Penn State professor of physics, chemistry, and materials science and engineering Mauricio Terones, one of the study’s authors, said: virus before symptoms appear, or detecting it from samples in the field is difficult, because viral concentrations can be very low – often below the threshold of current detection methods.”< /h5>

“Early detection is important, because the virus can start spreading before we can detect it. The newly developed device allows us to trap and concentrate viruses in extremely dilute samples and select them for their size – smaller than human and bacterial cells, but larger than most cells. proteins and other macromolecules. This device will increase the ability to detect a very small amount of virus by more than 100 times.”

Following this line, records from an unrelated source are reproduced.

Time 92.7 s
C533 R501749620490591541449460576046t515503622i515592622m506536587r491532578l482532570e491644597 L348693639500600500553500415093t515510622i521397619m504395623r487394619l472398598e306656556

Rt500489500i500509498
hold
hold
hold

The research team developed and tested a very compact yet highly sensitive handheld virus detector that traps and concentrates viruses in a row of carbon nanotubes. The dilute sample obtained from the patient or the environment is passed through a filter to remove large particles such as bacteria and human cells, which then pass through a row of carbon nanotubes. in the device. The viruses will be trapped and concentrated in the nanotubes until they reach a concentration large enough to be used, while smaller particles pass through and are eliminated. The virus that is concentrated inside the device can then be passed through test plates for identification, including molecular diagnostics by polymeraze chain reaction (PCR), immunoassays, virus isolation. , and gene sequence.

“Because this device isolates and concentrates viruses entirely based on size, we can capture viruses while knowing nothing about their biology – no need to know about them,” Terones said. any other antibodies or molecular labels. Once we have captured and concentrated the viruses, we can use other techniques such as whole-genome sequencing to characterize its characteristics.”

“Most deadly pandemics are caused by viruses,” said Si Yang Zheng, an associate professor of biomedical engineering at Penn State University and the other contact author of the study. caused in the past two decades are all due to emerging viruses. This size-based virus enrichment technology can be particularly effective in identifying emerging viruses, and in detecting new viruses that do not have antibodies or genetic sequence information available. This technology not only enriches the virus to at least 100 times, but it also removes contamination from the host and the environment, and allows direct virus identification by subsequent sequencing as soon as the sample is collected on the ground. environment without the need to culture the virus.”

Viruses such as influenza, HIV/AIDS, Ebola and Zika can break out suddenly and unpredictably and lead to public health disasters. Currently available techniques for the isolation and identification of viruses are slow, expensive, and use very expensive, cumbersome, and demanding equipment and reagents. In addition, many recent epidemics are caused by emerging viruses, for which a way to selectively isolate and characterize them has not yet been established.

Mr. Zheng said, the team has “developed the technique of planting a forest of nanotubes and we can control the distance between the tubes. The spacing of the inner tubes can range from 17 nm to more than 300 nm to selectively contain viruses. The unique properties of this carbon nanotube forest allow it to be integrated into a powerful, resizable and movable micro-device. This device can be adapted for field use without the need for specialized and cumbersome reagent storage devices.”

The researchers tested the new device’s ability to capture viruses on known dilutions of previously identified viruses, as well as samples taken in real life. site of new and unknown viruses.

“We have developed a portable device for the enrichment and isolation of viruses,” said Yin Ting Yeh, a postdoctoral fellow at Penn State University and lead author of the study. based on their physical size. This tunable size-based approach enables rapid viral enrichment directly from field samples, without the use of any antibodies. This device allows for the early detection of emerging diseases and the development of vaccines much earlier when epidemics break out.”